Este sueño comenzó compartido y desde entonces sólo ha tenidos cambios consecuentes con el fluir de la vida misma. La idea del carro se fue poco a poco desvaneciendo por una razón muy sencilla: el clima. Si mi intención era viajar sin noción de tiempo, entonces el carro sería una limitante. Curiosamente me he sentido más libre desde entonces, más liviana, más estratégica. Y es que este viaje será mucho más creativo de lo que pensé en la medida que voy a explorar todos los medios de transporte posibles.
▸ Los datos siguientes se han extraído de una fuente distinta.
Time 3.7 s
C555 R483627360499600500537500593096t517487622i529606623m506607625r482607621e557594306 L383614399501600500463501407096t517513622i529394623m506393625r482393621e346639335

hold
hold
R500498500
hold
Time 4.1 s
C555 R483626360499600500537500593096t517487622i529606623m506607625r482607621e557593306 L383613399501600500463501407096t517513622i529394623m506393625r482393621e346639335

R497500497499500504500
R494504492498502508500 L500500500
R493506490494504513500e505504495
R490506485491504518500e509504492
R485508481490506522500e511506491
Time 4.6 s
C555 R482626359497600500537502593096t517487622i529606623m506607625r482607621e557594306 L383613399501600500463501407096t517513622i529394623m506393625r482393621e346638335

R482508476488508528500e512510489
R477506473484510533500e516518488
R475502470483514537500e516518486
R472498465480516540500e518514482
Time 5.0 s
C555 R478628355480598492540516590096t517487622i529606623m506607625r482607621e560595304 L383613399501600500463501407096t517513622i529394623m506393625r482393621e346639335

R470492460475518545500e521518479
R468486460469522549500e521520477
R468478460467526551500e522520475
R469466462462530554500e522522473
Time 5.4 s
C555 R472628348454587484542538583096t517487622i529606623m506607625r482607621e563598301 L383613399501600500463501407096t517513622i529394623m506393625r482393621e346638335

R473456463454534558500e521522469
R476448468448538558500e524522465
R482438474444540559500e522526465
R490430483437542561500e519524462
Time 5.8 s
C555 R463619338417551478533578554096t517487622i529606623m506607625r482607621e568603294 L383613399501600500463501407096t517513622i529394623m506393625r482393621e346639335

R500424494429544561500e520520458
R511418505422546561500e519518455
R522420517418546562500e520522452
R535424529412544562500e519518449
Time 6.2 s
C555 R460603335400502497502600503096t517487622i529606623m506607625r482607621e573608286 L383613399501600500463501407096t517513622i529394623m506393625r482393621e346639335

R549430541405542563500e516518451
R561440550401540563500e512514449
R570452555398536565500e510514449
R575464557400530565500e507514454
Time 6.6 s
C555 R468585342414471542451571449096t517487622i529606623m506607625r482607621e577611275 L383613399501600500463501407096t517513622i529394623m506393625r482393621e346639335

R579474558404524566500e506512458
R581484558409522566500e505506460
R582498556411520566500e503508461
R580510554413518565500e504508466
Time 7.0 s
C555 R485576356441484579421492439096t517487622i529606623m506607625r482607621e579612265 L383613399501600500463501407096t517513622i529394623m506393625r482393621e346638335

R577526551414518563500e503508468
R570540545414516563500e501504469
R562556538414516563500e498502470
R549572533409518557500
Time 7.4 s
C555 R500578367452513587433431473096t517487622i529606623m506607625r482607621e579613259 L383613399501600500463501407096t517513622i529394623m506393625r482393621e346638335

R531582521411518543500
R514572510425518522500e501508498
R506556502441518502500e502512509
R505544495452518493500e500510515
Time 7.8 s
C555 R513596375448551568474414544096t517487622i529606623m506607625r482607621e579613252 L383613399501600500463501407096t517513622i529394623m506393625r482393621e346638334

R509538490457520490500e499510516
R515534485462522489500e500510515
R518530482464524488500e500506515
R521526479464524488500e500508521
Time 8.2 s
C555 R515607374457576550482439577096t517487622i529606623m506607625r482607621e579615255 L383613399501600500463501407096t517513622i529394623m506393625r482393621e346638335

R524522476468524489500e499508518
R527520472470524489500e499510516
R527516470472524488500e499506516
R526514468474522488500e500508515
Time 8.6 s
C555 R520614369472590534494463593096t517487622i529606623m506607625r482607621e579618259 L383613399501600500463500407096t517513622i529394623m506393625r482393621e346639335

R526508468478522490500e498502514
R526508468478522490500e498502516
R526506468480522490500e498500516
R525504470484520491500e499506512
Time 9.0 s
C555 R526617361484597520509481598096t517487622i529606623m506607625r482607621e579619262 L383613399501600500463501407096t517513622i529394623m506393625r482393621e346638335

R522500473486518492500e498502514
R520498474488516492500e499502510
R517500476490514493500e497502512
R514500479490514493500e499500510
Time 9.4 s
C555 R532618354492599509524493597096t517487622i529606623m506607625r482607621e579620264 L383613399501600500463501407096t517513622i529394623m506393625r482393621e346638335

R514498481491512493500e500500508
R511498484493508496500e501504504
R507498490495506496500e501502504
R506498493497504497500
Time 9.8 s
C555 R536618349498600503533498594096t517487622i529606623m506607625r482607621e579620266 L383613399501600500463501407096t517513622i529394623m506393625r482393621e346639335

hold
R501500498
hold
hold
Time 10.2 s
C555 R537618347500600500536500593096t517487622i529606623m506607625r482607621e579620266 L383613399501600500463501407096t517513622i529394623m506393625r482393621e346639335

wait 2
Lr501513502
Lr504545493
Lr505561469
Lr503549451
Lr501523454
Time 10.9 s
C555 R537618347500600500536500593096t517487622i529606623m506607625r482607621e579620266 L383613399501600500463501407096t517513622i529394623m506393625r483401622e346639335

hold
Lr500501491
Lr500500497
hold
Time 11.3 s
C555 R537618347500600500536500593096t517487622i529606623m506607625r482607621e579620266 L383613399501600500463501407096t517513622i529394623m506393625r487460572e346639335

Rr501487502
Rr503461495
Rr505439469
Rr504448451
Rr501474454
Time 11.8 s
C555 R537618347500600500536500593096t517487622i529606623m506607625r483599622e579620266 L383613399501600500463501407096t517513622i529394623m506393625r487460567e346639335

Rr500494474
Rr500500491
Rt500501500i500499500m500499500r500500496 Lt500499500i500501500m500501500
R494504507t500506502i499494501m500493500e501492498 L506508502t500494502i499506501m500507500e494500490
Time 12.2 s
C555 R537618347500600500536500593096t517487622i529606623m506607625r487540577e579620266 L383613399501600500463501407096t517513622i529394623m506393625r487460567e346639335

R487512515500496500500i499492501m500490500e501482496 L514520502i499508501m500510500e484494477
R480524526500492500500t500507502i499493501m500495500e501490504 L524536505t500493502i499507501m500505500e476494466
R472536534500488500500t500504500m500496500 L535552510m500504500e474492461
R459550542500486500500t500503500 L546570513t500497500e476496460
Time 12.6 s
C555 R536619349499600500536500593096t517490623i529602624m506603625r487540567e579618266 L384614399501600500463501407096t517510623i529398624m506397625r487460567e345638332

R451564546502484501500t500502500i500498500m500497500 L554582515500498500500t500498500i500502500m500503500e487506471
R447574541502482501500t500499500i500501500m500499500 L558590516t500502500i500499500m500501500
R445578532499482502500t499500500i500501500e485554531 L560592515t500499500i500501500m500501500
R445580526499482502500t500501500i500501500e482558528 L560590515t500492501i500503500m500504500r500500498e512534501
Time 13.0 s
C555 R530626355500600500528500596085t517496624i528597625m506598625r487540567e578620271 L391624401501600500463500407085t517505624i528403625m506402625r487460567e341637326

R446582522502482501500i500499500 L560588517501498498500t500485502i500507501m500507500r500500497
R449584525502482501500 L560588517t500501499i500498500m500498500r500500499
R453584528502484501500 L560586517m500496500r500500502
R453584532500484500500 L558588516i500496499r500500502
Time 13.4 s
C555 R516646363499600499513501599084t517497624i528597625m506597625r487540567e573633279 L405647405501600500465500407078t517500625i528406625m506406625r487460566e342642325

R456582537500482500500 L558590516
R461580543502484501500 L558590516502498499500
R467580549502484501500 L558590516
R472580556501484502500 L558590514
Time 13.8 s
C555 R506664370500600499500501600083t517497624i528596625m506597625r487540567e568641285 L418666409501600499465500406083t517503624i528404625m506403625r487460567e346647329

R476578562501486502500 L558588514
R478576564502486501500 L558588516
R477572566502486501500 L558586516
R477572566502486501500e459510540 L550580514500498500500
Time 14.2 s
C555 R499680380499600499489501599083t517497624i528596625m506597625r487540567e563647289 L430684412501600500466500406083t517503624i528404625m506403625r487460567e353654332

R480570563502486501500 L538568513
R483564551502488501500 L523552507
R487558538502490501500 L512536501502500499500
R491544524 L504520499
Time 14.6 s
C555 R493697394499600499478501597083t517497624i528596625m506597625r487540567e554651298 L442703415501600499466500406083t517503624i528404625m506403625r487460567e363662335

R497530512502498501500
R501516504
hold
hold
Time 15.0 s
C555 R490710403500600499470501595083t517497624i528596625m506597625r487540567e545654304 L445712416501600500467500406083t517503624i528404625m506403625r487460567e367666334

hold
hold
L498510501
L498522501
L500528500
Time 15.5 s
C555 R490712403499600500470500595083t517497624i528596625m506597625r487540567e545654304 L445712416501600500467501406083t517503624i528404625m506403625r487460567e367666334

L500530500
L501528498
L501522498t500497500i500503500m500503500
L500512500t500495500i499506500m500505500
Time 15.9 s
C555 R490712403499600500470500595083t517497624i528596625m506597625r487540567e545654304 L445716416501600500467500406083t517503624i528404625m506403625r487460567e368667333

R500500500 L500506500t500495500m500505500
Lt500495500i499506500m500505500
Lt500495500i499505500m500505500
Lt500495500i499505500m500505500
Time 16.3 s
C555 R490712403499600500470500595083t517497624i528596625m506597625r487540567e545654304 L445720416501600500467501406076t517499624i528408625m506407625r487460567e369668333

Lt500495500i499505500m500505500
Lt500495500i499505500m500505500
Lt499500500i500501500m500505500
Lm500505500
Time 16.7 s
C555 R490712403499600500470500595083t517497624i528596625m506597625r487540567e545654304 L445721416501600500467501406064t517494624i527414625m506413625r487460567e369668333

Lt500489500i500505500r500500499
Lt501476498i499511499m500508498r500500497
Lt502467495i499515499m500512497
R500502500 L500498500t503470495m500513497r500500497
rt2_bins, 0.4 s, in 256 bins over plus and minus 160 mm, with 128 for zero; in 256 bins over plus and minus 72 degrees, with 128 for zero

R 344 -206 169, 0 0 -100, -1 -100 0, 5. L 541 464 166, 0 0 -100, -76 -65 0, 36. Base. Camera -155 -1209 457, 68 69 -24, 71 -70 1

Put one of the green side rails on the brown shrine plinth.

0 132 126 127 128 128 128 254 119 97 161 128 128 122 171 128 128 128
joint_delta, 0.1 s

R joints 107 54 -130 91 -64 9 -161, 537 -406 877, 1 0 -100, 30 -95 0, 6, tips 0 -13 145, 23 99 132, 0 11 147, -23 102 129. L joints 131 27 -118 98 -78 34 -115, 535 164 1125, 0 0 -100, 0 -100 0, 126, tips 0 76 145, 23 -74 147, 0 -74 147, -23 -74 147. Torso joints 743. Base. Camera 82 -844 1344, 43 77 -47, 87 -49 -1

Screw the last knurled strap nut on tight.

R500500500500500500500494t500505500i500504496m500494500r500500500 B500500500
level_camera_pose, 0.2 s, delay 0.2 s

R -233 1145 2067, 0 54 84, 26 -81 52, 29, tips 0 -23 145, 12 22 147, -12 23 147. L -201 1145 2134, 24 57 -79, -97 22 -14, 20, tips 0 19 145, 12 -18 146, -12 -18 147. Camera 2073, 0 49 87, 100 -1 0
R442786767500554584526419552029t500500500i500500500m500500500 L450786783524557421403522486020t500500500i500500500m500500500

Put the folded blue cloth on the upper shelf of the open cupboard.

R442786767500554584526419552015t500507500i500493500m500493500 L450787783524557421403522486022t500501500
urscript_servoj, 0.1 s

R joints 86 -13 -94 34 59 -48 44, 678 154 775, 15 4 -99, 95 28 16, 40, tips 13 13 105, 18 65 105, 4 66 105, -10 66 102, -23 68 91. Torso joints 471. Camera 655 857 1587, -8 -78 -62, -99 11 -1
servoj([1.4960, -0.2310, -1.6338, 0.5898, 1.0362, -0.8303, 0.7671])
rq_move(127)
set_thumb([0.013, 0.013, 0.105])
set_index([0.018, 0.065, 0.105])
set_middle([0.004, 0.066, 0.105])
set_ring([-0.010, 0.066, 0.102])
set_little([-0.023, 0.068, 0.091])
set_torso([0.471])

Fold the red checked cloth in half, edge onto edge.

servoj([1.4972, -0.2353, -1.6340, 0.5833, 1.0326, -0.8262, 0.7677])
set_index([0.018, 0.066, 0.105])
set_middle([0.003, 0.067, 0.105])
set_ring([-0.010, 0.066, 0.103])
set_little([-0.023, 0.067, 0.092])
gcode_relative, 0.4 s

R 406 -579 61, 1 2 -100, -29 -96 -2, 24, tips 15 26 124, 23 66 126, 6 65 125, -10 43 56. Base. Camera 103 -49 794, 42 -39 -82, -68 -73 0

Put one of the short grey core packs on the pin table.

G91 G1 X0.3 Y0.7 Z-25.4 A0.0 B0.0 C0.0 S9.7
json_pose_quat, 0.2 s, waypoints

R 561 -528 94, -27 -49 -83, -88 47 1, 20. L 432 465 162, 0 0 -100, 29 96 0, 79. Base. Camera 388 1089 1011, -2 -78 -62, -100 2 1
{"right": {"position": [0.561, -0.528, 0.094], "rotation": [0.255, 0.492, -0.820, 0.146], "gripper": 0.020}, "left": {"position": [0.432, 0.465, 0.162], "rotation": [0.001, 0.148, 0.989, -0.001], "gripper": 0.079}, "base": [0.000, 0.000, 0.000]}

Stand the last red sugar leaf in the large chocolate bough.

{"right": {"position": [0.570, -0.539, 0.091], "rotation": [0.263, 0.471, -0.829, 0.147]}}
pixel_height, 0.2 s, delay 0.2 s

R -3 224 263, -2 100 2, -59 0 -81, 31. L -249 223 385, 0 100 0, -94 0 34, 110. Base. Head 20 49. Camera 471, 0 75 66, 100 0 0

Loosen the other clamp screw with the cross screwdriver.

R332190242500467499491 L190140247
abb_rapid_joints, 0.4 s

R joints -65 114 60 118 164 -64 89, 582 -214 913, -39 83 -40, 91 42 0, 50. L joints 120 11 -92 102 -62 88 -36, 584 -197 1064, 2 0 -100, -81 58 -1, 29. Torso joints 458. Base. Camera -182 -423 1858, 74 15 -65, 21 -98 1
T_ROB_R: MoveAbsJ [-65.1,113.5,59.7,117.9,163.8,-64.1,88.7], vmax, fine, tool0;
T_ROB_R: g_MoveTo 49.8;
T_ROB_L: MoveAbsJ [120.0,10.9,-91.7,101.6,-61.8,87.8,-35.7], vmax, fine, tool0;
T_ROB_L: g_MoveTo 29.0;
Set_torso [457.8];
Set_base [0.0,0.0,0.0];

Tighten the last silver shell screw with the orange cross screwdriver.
La adrenalina me invade y mi viaje se aproxima. Estaré en Ushuaia el 17 de marzo luego de 2 días de vuelo (el 15 hago escala en Lima y el 16 en Buenos Aires). Hace poco vendí mi casa porque necesitaba desapegarme de aquello material que tanto confort le ofrecía a mi 'jaula'. Construí, con la ayuda de 2 talentosas artesanas y amigas, un espacio mágico que reunía cualquier cantidad de detalles para que yo me sintiera en el cielo. Así fue durante 2 años y lo agradecí disfrutando mi espacio cada día. Yo tenía el mundo en mi casa y todos los colores fueron bienvenidos. Ahora, quiero llevar algo de mí al mundo para contagiarlo de sueños y alegría. Ya no me interesa sentir el cielo en la casa, pues no en esa casa, sino en la casa de mi alma, en el único lugar posible desde donde se puede compartir desinteresadamente.

El cambio ha sido literal ‘casa por mochila’ y me aterra pensar que de ahora en adelante toda mi vida estará sobre mi espalda. ¡Qué responsabilidad! Habrá que fortalecerla. Hoy mis sueños están atrapados en el alucinante trópico de mi tierra Pacífica, pronto, desde el polo sur, empezaré a liberar mariposas. 




martes, 15 de febrero de 2011

La vida con Tara

Tara es una gata persa. Dicen que los bigotes de los gatos son como antenas que miden las distancias entre su cuerpo y el objeto… yo sólo sé que la distancia entre Tara y yo es que ella hace parte de mi y yo soy toda ella. Lo demás es simple teoría. Pero Tara tiene los bigotes más largos del mundo y entonces sólo pienso que la locura es contagiosa.

Tara es borondera y consentida. Tiene mucho de gata, supongo: le gusta la noche y seguro es lunática; ronronera, curiosa, persigue el silencio en las alturas y las mariposas en el jardín de la casa. Le queda difícil camuflarse. Pero Tara no es para nada una gata común: ella come frutas, sobretodo granadilla. Me acompaña a todas partes y tiene la costumbre de lamerme un ojo cuando sigo dormida y ella ya se ha levantado. Tara sabe que es una gata nómada; parte de su particularidad consiste en que a pesar de la territorialidad de su esencia felina, ella comprende que más importante que los lugares son las personas y que vayamos donde vayamos el hogar se lleva siempre en el corazón

La primera vez que le dije a Tara que aún era muy chica para tener gato fue justo después de tres noches tortuosas con su primer calor. Al salir de la ducha encontré la que sería su primer ofrenda de torcaza desplumada. ¿me estaría respondiendo que está lo suficientemente adulta? Tal vez. Pero mi preocupación nunca fue su biología sino que se enganchara con cualquier gato callejero. Una gata en celo es peligrosa y Tara entraba en celo cada tres semanas. Las gatas no tienen ciclos reproductivos como los perros; ellas entran en calor por estímulo pero el vagabundo que la rondaba desapareció hace poco del tejado. A mi también me rompieron el corazón pero por suerte tengo a Tara que se arruncha conmigo. Estoy pensando que he repetido el número 3 muchas veces y es que para mi el tres es un número místico dentro de la composición del universo y quiero creer que es porque Tara completa cualquier vacío entre sujeto/objeto y yo.